The Silent frowned and looked over at his new acquaintance. He couldn't read her face in the low light, but he could see the gleam of open eyes reflecting back the glow of coals. He stirred the fire up carefully, recapturing the light. Her look was questioning even though she knew he couldn't speak, as if she was expecting him to give some kind of answer.

He shrugged.

Andraste smiled faintly and sat up. He had the feeling that she was used to being up at this hour. A professional soldier or a mercenary, then. He continued to eye her armor and weaponry.

After a few moments of dedicated silence, he felt the curiosity make itself known and pointed questioningly at the gear.

"I was a soldier." There was a certain self-consciousness in her smile. "I suppose it would be foolish of me to expect no one to notice.
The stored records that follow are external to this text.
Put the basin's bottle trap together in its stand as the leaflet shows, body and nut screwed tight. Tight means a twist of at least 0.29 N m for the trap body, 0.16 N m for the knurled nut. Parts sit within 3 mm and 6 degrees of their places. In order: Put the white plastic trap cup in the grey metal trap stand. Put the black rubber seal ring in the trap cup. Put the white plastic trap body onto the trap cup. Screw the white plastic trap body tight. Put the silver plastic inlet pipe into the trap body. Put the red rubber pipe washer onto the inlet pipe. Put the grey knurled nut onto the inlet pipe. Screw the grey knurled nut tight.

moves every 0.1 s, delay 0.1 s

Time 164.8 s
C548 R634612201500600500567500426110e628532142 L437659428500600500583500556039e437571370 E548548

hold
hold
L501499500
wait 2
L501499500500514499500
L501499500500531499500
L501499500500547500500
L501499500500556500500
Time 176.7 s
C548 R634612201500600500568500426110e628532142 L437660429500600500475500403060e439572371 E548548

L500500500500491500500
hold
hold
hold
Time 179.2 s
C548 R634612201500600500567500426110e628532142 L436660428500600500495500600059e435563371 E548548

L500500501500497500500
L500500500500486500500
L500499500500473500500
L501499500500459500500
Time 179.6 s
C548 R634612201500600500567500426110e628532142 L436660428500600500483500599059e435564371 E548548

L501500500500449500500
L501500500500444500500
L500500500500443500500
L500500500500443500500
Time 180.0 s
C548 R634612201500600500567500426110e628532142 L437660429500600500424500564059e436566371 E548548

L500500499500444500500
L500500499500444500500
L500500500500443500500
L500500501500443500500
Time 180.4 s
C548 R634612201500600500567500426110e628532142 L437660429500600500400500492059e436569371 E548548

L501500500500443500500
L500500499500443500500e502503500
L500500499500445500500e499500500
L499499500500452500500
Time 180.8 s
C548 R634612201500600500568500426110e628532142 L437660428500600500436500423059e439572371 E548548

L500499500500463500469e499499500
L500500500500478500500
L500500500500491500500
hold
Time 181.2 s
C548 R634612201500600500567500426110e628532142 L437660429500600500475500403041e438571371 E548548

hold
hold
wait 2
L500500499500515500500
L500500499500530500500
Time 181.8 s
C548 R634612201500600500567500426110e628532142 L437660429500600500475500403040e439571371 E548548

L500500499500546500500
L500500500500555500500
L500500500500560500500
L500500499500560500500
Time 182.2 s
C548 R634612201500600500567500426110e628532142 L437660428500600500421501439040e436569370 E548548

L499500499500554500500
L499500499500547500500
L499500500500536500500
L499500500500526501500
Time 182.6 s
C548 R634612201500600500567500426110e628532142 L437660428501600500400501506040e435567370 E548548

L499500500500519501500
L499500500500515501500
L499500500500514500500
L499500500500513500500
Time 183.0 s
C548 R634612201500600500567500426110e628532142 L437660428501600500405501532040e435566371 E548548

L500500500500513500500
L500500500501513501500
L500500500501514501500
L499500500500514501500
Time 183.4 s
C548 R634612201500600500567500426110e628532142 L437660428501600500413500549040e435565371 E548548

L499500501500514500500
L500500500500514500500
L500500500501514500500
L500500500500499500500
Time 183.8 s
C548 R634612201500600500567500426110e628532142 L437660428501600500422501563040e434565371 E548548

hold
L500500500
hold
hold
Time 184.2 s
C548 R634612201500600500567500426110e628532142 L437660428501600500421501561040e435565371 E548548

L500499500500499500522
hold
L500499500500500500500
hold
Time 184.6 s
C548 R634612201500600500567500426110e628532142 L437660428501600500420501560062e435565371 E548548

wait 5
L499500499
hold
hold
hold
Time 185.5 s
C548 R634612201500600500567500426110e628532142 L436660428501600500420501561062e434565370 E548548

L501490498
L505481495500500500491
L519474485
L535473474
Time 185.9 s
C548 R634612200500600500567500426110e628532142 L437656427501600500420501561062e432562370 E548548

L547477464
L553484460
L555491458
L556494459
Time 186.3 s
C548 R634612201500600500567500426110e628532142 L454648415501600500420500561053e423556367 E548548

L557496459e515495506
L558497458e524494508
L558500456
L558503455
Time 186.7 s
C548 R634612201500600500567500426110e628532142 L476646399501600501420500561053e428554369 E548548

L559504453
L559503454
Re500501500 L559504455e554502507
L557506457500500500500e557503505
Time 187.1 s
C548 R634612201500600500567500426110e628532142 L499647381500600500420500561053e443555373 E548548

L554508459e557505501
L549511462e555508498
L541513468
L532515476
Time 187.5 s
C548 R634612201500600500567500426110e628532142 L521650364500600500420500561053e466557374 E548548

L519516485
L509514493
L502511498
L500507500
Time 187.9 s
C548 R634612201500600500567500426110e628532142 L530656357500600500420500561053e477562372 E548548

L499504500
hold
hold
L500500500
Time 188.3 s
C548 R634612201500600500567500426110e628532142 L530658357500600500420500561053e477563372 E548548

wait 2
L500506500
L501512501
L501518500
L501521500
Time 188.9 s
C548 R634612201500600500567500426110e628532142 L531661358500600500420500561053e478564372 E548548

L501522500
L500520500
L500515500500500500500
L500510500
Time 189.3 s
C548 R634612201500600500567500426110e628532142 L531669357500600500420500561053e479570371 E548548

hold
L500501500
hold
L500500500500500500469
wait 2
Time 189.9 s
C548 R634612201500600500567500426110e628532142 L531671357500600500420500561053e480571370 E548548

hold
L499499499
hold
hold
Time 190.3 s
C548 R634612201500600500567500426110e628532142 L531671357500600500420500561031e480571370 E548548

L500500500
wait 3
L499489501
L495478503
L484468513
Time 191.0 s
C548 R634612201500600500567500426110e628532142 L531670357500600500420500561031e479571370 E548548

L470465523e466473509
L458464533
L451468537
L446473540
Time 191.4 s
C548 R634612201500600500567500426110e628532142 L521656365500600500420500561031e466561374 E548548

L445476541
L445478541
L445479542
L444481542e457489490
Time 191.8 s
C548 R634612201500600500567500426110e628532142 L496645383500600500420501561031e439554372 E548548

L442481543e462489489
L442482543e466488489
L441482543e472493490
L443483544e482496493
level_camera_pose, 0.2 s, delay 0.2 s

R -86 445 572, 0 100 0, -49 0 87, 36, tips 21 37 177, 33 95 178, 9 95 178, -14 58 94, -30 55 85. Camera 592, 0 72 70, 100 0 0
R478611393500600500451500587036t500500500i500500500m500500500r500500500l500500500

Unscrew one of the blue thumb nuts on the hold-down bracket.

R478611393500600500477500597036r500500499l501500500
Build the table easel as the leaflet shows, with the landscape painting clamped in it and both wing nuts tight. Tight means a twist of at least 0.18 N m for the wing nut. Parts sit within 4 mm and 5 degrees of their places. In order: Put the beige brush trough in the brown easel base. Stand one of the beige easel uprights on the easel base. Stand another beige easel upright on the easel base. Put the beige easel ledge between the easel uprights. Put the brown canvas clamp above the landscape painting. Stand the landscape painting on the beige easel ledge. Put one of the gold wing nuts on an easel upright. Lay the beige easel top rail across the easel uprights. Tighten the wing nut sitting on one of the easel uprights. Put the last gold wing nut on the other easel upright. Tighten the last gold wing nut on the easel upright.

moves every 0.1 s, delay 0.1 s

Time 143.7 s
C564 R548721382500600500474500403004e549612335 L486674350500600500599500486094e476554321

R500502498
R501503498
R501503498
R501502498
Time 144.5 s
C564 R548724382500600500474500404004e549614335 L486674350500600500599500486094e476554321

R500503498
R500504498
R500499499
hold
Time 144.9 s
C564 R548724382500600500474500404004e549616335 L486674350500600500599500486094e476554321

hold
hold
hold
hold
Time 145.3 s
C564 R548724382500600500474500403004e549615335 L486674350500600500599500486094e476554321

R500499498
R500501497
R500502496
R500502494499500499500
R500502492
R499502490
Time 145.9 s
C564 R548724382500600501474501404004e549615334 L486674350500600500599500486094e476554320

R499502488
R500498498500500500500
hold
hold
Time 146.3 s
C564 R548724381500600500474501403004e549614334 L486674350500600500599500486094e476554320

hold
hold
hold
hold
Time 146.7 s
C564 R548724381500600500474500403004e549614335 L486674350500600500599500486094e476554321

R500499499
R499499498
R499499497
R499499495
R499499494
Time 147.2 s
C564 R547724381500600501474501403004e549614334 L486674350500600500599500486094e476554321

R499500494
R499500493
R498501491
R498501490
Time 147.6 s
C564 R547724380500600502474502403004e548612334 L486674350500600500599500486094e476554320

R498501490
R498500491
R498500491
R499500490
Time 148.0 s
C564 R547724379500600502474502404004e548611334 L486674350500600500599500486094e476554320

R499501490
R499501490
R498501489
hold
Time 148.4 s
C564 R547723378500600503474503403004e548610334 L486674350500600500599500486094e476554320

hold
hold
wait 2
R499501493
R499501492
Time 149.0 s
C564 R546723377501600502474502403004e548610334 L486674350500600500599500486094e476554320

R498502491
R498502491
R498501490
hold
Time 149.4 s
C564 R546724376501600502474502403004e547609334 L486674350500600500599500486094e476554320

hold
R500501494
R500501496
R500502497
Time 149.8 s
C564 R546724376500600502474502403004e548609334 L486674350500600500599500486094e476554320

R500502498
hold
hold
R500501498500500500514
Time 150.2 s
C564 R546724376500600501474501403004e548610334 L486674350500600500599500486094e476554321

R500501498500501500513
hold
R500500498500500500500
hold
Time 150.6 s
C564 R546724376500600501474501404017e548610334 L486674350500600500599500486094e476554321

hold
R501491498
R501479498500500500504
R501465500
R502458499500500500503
I hope your friend didn't take too much of a fright."

He shook his head sharply at the mention of Eamon. He had no real love for the lad, even if he was better than Carrig. The Silent was past the point where he considered himself in need of friends. Anyone he allowed close would only become something else for Gader'el to twist to his own ends.

"Not a friend, then?"

The Silent's laughter was a sharp, humorless bark. He reached out to her shield and tapped the marking in the center, a stylized weeping eye painted in grey. It was not much different than the symbol of a penitent in the east. Before she could answer, a spine-tingling howl split the air. He grabbed for the shorter sword and clutched it tight to his body. It made him feel safer, the illusion that he could go to his death with the courage he had lacked everywhere else.

"Relax," Andraste said as she shrugged off her blanket and rose to her feet. "It's just Mus."

He raised an eyebrow skeptically even as the hair on the back of his neck started to stand on end. Whatever it was, it was close and coming closer.